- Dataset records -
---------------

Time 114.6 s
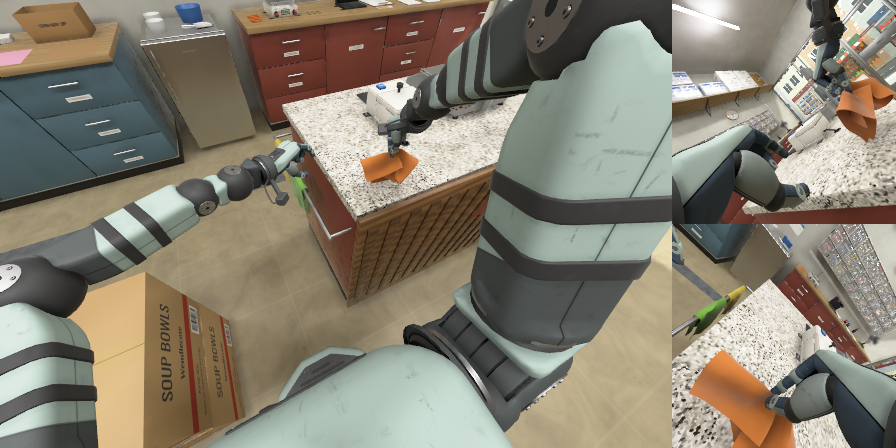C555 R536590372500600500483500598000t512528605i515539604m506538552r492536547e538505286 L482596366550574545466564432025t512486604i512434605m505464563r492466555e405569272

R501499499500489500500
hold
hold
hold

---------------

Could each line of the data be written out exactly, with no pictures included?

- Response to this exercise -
Time 114.6 s
C555 R536590372500600500483500598000t512528605i515539604m506538552r492536547e538505286 L482596366550574545466564432025t512486604i512434605m505464563r492466555e405569272

R501499499500489500500
hold
hold
hold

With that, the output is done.